这篇论文告诉你那些牛逼的编程智能体排行榜可能不靠谱——参考补丁在不同机器上结果都不一样,排名还受评分规则摆布。做相关研究的人必读。
该研究审查了GSO、SWE-Perf和SWE-fficiency三个代码优化基准,发现740个任务中参考补丁在不同Google Cloud机器上重复满足有效性规则的比例分别仅为39/102、11/140和411/498。SWE-Perf尤其脆弱,许多参考补丁产生接近零的运行时间变化。在8个公开提交中,9/28对提交的官方排名不一致,SWE-fficiency的评分规则将最差10个任务的权重提高到58.5%-82.8%。在450个可重复任务中,85.3%的任务至少有1个公开提交匹配或超越参考补丁,99.8%的任务优于未优化基线。该研究揭示了聚合排名掩盖的剩余性能差距。
Are Performance-Optimization Benchmarks Reliably Measuring Coding Agents?

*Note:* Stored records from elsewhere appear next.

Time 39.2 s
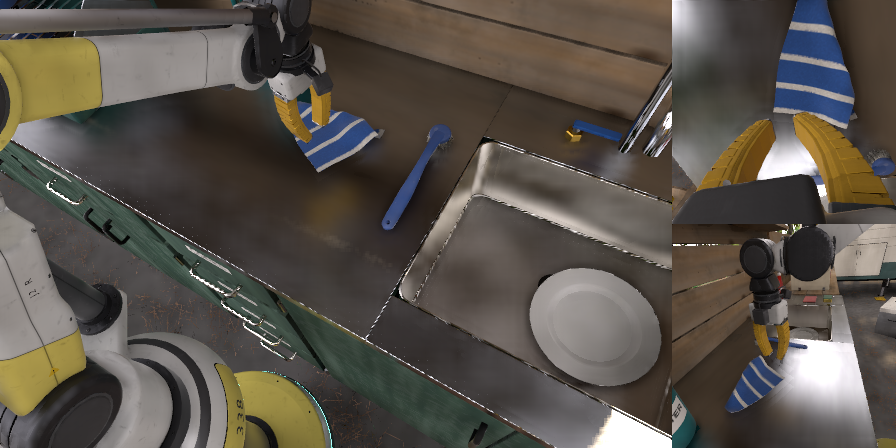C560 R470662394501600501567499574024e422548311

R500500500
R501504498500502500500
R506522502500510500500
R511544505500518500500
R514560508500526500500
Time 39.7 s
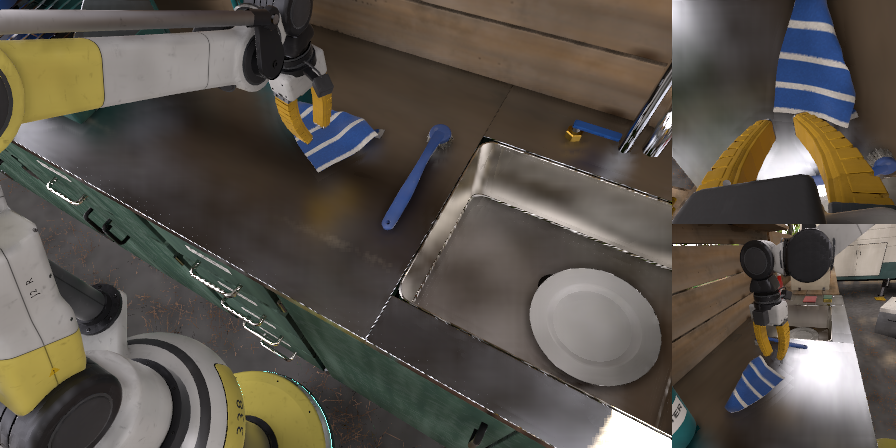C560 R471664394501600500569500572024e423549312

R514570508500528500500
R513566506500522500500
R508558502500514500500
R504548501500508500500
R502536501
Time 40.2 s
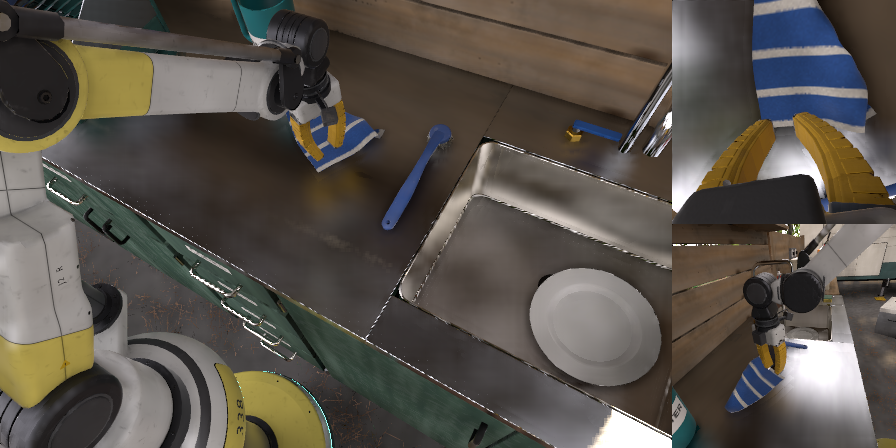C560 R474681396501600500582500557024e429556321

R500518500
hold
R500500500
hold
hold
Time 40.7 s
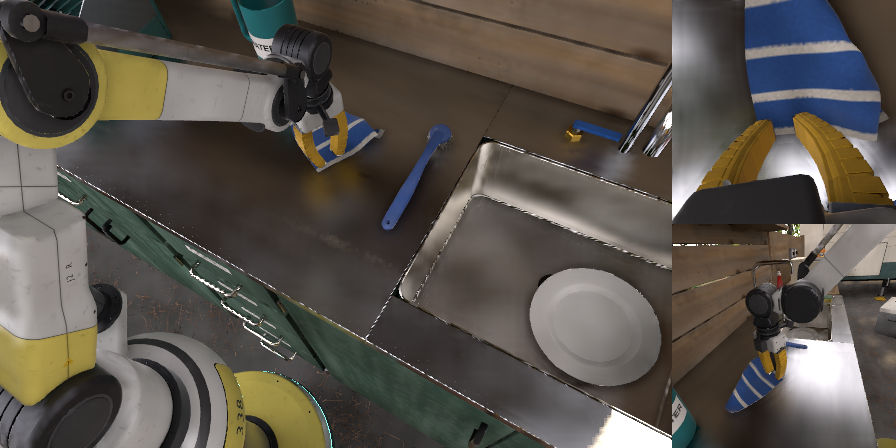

Repository-level performance-optimization benchmarks such as GSO, SWE-Perf and SWE-fficiency evaluate coding agents by applying patches to real repositories and comparing runtime against unoptimized baselines and official reference patches. Their leaderboard scores are increasingly used as evidence of coding-agent progress, but those scores can conflate runtime instability, benchmark-specific scoring rules, and how many tasks are already solved by at least one public submission. We audit these issues across the three benchmarks. First, we replay the official reference patches for 740 code optimization tasks across four common types of Google Cloud machines. Most benchmark tasks can be replayed, but their reference patches satisfy the original benchmark validity rules in every cross-machine replay for only 39/102 GSO tasks, 11/140 SWE-Perf tasks, and 411/498 SWE-fficiency tasks; SWE-Perf is especially fragile because many reference patches produce close-to-zero runtime changes. Second, we show that public submission rankings depend strongly on the benchmark scoring rule. Among eight public submissions shared by GSO and SWE-fficiency, the official rankings disagree on 9 of 28 pairwise submission comparisons, and SWE-fficiency's leaderboard scoring rule assigns the worst ten tasks overly high score weights of 58.5%-82.8%. Third, looking across 10 public submissions for each task, we find that at least one submission matches or beats the reference patch on 85.3% (384/450) of replay-valid GSO and SWE-fficiency tasks, and beats the unoptimized base code on 99.8% (449/450). Our study complements leaderboard scores by identifying tasks with more reliable performance signals, quantifying per-task score contributions, and exposing the remaining performance gaps that are hidden by aggregate rankings.